Jetzt nahm Saccard wieder das Wort.

– Betrachten Sie den Gebirgspaß im Carmel, rief er, den Sie da gezeichnet haben, und wo es nichts gibt als Steine und Pistazienstauden. Sobald wir die Silberadern in Ausbeutung nehmen, wird da zuerst ein Dorf, dann eine ganze Stadt entstehen. Und alle die versandeten Häfen werden wir reinigen und durch starke Steindämme schützen. Hochbordige Schiffe werden dort ankern, wo heute kaum Barken anzulegen wagen. Und Sie werden in jenen entvölkerten Ebenen, in jenen verlassenen Thälern, welche unsere Eisenbahnen durchziehen werden, eine Auferstehung sehen! Jawohl, Sie werden sehen, wie die Felder aufgebrochen, Straßen und Kanäle gebaut werden, neue Städte aus dem Erdboden entstehen, mit einem Worte: das Leben zurückkehren wird, wie in einen kranken Körper, wenn man in die versiegten Adern frisches Blut einführt ...! Ja, ja, das Geld wird Wunder thun.

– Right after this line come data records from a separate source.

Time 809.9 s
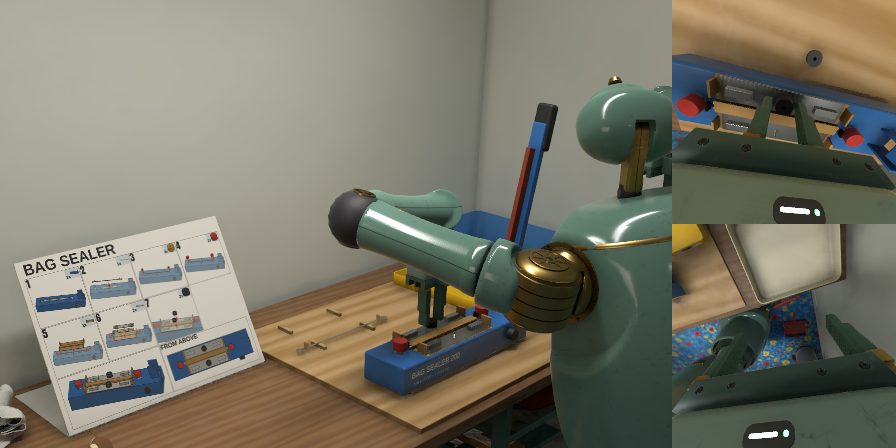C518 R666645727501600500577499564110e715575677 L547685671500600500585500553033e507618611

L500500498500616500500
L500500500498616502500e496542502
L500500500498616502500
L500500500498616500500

Und gleichsam von dieser durchdringenden Stimme heraufbeschworen sah Madame Caroline wirklich die vorhergesagte Zivilisation sich erheben. Diese trockenen Skizzen, diese linearen Entwürfe belebten sich, bevölkerten sich; es war der Traum, den sie zuweilen geträumt hatte: der Orient, vom Schmutz gereinigt, aus seiner Unwissenheit gerissen, sich erfreuend an seinem herrlichen Himmel, an dem fruchtbaren Boden, mit allen Verfeinerungen, welche die Wissenschaft zu bieten vermag. Sie hatte dieses Wunder schon in Port-Said gesehen, welches in wenigen Jahren auf einem kahlen Strande entstanden; zuerst waren es einige Hütten für die Arbeiter der ersten Zeit, dann eine Stadt für zweitausend Seelen, eine Stadt für zehntausend Seelen, Häuser, riesige Magazine, ein ungeheurer Steindamm, Leben und Wohlstand, durch dieses Menschengewimmel mit großer Ausdauer geschaffen. Alldies sah sie abermals erstehen, ein unwiderstehliches Fortschreiten, ein Vorwärtsdringen der Gesellschaft nach dem größtmöglichen Maße von Glück, ein Bedürfniß thätig zu sein, vorwärts zu gehen, ohne genau zu wissen, wohin man geht, aber doch fortzuschreiten, froher und freier, unter günstigeren Bedingungen; ein Durchwühlen des Erdballs durch den Ameisenhaufen, der seinen Bau neu aufführt; und die ununterbrochene Arbeit, immer neuerworbene Genüsse, die verzehnfachte Macht des Menschen, der mit jedem Tage mehr von der Erde Besitz ergreift. Das Geld, unterstützt von der Wissenschaft, schuf den Fortschritt.

Hamelin, der lächelnd zuhörte, machte jetzt eine vernünftige Bemerkung.

– Alldies ist die Poesie der Erfolge, sagte er, und wir sind noch nicht einmal bei der Prosa des Anfangs.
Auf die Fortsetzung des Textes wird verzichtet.